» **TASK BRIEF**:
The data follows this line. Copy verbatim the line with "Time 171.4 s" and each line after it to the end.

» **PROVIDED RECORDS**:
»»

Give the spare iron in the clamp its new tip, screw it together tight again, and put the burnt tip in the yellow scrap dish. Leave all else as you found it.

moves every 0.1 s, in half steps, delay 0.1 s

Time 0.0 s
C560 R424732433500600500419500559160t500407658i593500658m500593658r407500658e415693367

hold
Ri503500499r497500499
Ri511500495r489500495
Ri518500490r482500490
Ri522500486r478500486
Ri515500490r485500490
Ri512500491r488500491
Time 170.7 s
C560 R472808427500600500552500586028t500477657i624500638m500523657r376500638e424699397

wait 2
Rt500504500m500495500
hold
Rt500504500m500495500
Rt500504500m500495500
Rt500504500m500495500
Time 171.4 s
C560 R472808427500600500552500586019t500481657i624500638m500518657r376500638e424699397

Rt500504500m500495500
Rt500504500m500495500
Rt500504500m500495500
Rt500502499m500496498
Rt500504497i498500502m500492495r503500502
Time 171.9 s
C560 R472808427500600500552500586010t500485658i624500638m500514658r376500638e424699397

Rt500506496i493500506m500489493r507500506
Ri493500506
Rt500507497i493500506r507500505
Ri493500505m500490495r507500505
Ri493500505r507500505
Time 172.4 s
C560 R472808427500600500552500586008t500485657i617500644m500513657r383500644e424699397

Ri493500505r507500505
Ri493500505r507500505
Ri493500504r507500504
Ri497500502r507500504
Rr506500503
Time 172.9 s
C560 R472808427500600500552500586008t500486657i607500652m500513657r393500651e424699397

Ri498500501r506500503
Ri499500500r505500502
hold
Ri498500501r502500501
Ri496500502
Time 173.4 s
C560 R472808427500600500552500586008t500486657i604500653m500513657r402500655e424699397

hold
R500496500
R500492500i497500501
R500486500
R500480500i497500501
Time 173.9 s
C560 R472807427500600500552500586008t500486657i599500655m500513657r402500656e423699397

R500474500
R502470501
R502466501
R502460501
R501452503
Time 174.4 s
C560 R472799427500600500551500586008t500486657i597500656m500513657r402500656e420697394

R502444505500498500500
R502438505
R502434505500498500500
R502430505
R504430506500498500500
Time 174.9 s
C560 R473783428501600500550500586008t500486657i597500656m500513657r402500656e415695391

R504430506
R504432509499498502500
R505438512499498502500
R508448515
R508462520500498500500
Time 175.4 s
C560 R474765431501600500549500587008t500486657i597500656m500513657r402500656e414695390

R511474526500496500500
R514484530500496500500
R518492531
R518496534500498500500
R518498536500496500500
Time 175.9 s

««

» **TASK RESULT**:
Time 171.4 s
C560 R472808427500600500552500586019t500481657i624500638m500518657r376500638e424699397

Rt500504500m500495500
Rt500504500m500495500
Rt500504500m500495500
Rt500502499m500496498
Rt500504497i498500502m500492495r503500502
Time 171.9 s
C560 R472808427500600500552500586010t500485658i624500638m500514658r376500638e424699397

Rt500506496i493500506m500489493r507500506
Ri493500506
Rt500507497i493500506r507500505
Ri493500505m500490495r507500505
Ri493500505r507500505
Time 172.4 s
C560 R472808427500600500552500586008t500485657i617500644m500513657r383500644e424699397

Ri493500505r507500505
Ri493500505r507500505
Ri493500504r507500504
Ri497500502r507500504
Rr506500503
Time 172.9 s
C560 R472808427500600500552500586008t500486657i607500652m500513657r393500651e424699397

Ri498500501r506500503
Ri499500500r505500502
hold
Ri498500501r502500501
Ri496500502
Time 173.4 s
C560 R472808427500600500552500586008t500486657i604500653m500513657r402500655e424699397

hold
R500496500
R500492500i497500501
R500486500
R500480500i497500501
Time 173.9 s
C560 R472807427500600500552500586008t500486657i599500655m500513657r402500656e423699397

R500474500
R502470501
R502466501
R502460501
R501452503
Time 174.4 s
C560 R472799427500600500551500586008t500486657i597500656m500513657r402500656e420697394

R502444505500498500500
R502438505
R502434505500498500500
R502430505
R504430506500498500500
Time 174.9 s
C560 R473783428501600500550500586008t500486657i597500656m500513657r402500656e415695391

R504430506
R504432509499498502500
R505438512499498502500
R508448515
R508462520500498500500
Time 175.4 s
C560 R474765431501600500549500587008t500486657i597500656m500513657r402500656e414695390

R511474526500496500500
R514484530500496500500
R518492531
R518496534500498500500
R518498536500496500500
Time 175.9 s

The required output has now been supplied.